Influence of Post-Annealing Treatment on Some Physical Properties of Cerium Oxide Thin Films Prepared by the Sol–Gel Method

Abstract

In this study, thin films of Cerium Oxide CeO2 were fabricated using the sol–gel technique and deposited onto a glass substrate. The annealing process was carried out at various temperatures ranging from 200 to 600 °C to investigate the structural, morphological, and optical properties of the films and their interrelations. X-ray diffraction (XRD) patterns revealed the crystalline nature of the prepared films, with film quality exhibiting enhancement with increasing annealing temperature. The average crystallite size, dislocation density, microstrain, and lattice constant were determined from XRD patterns. Higher annealing temperatures were found to increase the crystallite size values from 4.71 to 15.33 nm and decrease the dislocation density and microstrain of the unit cell. Scanning electron microscope (SEM) images illustrated the uniformity of the films, presenting a spheroid shape.
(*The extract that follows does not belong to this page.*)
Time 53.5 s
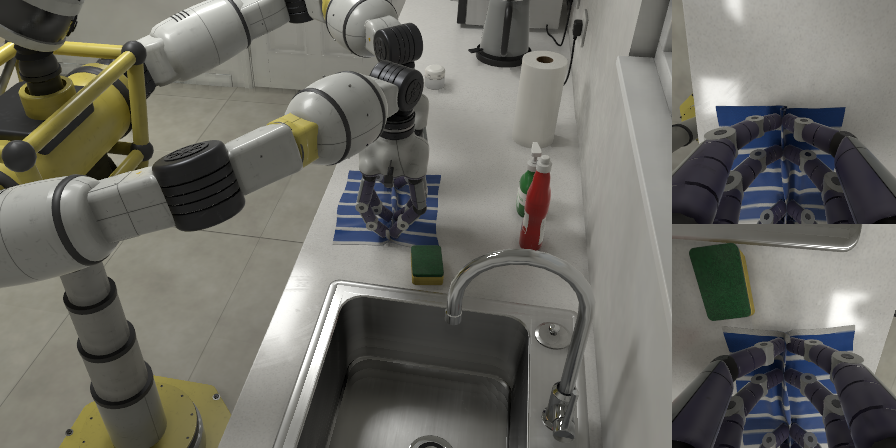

Optical properties such as transmittance, absorbance, reflectance, the direct band gap, extinction coefficients, the refractive index, and optical conductivity were assessed using optical measurements. The direct optical band gap of the CeO2 film was observed to decrease from 3.99 to 3.75 eV with increasing film thickness. Using the Wemple and DiDomenico (WDD) single-oscillator model, dispersion energy parameters were calculated based on the refractive index. The nonlinear optical properties of the CeO2 thin films were evaluated using these dispersion energy parameters. The improvement of optical parameters holds significance in standardizing CeO2 thin films for various optoelectronic applications.